Им трудно далось то самое решение о переселении. Мучительно сложно для крестьянина, оставлять свой обжитый угол, родное место и в один день – собрать свой нехитрый скарб, погрузить на телегу, посадить сверху детей, жену и уехать в неизвестные края. И пусть тот край не такой уж далёкий, всего лишь пару дней ходу, пусть – он всё равно длинный и трудный для сложной крестьянской души.
Дед Леонид, тогда ещё юнец – потом рассказывал, как горько плакала мама, прощаясь с опустевшим и от этого, таким грустным, постаревшим и вроде даже покосившимся домом. Сам я в детстве видел тот дом и скажу честно – есть что-то в тяге человека к своему месту. На гектаре земли, по границам которого растут высоченные деревья, стоит строение – дом семьи Постолаки. В остроконечном, типичном для Буковины доме, до прадеда жило несколько поколений. Место ровное, плодородное, в конце огорода течёт небольшая речушка.
Село, откуда собрались уезжать – большое, с крепкими хозяйствами, но, несмотря на это, не все жили зажиточно. Семья Постолаки, не смогли разбогатеть, и решила попытать счастье на новом месте. Дед хорошо помнил как его отец, в последний раз, по-хозяйски, сделав обход двора, зачем-то проверил – всё ли надёжно закрыто на замок. Затем вместе, грустной вереницей пошли на кладбище – в последний раз простится с теми из семьи, которые уже никуда, никогда не уедут.

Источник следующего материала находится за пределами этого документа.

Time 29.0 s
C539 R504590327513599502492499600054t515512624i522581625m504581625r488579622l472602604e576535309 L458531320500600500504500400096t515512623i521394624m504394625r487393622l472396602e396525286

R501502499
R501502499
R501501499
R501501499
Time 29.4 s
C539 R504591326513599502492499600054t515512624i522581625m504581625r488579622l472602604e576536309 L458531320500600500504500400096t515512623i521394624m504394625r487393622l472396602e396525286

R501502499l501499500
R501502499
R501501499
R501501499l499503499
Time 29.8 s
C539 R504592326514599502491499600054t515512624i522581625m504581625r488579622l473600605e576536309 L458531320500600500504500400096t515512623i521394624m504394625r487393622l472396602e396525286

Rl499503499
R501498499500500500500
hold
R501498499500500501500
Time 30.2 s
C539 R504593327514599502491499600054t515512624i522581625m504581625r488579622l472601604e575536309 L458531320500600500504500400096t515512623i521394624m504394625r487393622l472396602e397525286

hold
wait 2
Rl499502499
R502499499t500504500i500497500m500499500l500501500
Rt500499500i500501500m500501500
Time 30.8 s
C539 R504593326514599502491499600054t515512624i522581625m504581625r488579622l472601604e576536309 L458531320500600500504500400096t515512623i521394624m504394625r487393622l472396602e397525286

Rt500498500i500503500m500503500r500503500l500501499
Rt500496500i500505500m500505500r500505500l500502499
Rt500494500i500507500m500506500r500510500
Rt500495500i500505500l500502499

На кладбище, обильно рос пахучий вереск, который уже нацелился на ставшие никому не нужными могилы. Василию и Леониду всё казалось, что деревянные, изъеденные бархатистым зелёным мхом кресты на могилах родственников, неодобрительно, укоризненно прочили: « Что же вы делаете?!». С кладбища вернулись тогда опустошённые – кусок в горло не лез. Взрослые долго потом печалились и охали.
Дорога в бессарабские края, была сложной, нервной: грустно всхлипывали на переполненных обозах бабы, посмурневшие мужики грозили лошадям ни по чём зря и только дети, в своём прелестном неведении, весело смотрели из под подол на такой новый и интересный для них большой мир. А ведь право, было на что смотреть: места были дивной, дикой красоты. Поля, леса и быстрые реки, старались удивить своей новизной, опрятностью. Они манили остаться, позоревать навсегда. Но надо было идти дальше, таково уж было соглашение с властями, которое нужно соблюдать.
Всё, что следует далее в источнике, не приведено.